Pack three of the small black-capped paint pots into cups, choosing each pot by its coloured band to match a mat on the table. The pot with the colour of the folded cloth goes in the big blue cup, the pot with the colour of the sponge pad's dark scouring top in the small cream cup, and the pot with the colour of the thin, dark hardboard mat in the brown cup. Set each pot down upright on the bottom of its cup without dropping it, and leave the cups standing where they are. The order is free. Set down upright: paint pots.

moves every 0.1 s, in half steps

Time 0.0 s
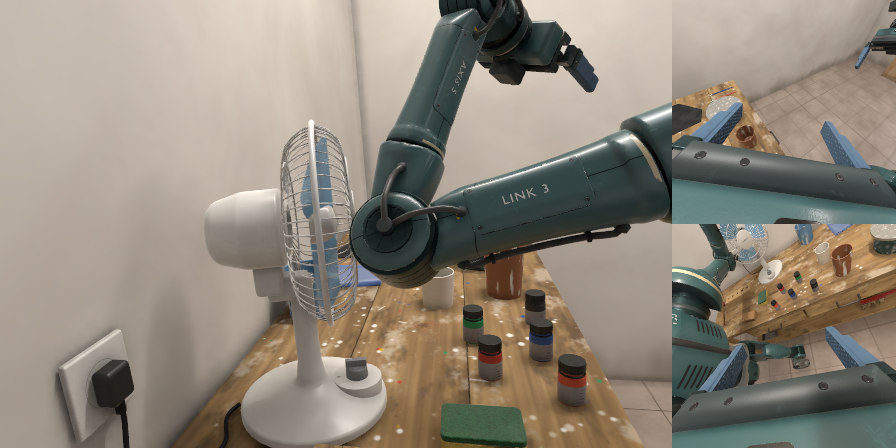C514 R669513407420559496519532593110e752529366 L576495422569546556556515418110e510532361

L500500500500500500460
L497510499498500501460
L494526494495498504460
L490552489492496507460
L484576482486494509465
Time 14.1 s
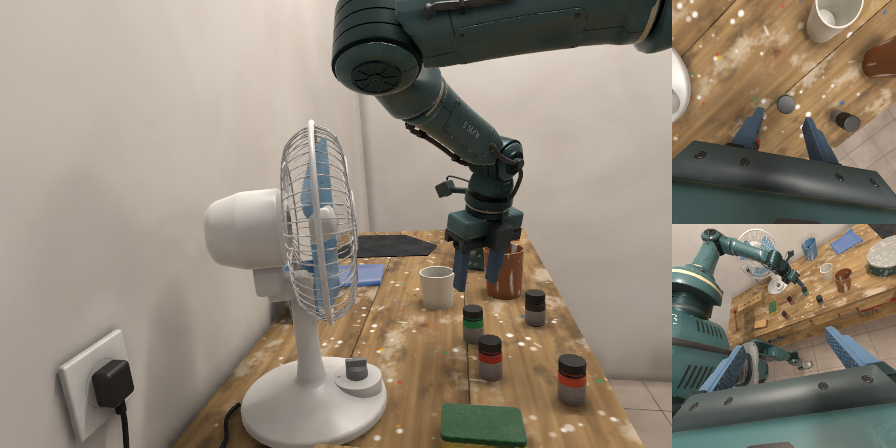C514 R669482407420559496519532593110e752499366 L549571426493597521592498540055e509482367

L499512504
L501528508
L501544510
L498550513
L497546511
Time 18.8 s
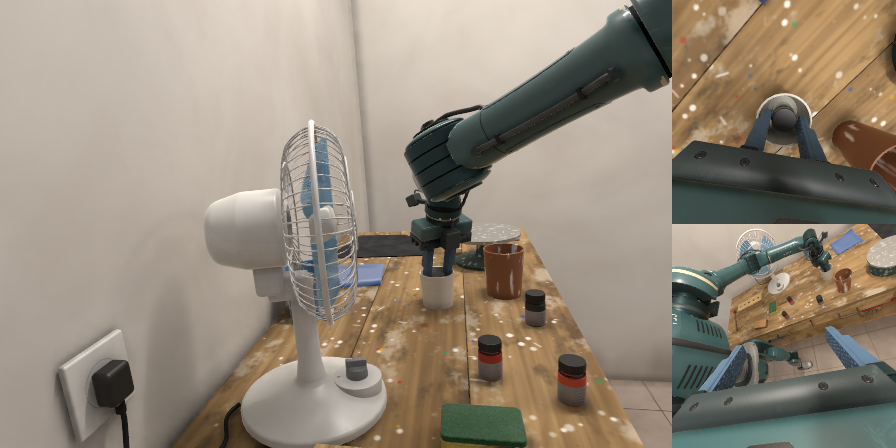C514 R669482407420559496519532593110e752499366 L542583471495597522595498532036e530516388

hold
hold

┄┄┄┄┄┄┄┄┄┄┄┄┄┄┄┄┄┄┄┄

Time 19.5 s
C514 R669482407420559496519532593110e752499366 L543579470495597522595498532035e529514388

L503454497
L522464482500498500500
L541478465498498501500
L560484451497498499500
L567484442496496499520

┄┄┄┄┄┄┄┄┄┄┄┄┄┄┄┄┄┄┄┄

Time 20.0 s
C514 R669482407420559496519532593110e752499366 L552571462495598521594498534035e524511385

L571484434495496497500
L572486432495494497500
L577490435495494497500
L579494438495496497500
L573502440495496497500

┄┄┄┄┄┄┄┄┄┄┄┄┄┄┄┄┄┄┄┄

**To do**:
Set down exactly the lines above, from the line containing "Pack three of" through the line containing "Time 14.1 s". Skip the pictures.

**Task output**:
Pack three of the small black-capped paint pots into cups, choosing each pot by its coloured band to match a mat on the table. The pot with the colour of the folded cloth goes in the big blue cup, the pot with the colour of the sponge pad's dark scouring top in the small cream cup, and the pot with the colour of the thin, dark hardboard mat in the brown cup. Set each pot down upright on the bottom of its cup without dropping it, and leave the cups standing where they are. The order is free. Set down upright: paint pots.

moves every 0.1 s, in half steps

Time 0.0 s
C514 R669513407420559496519532593110e752529366 L576495422569546556556515418110e510532361

L500500500500500500460
L497510499498500501460
L494526494495498504460
L490552489492496507460
L484576482486494509465
Time 14.1 s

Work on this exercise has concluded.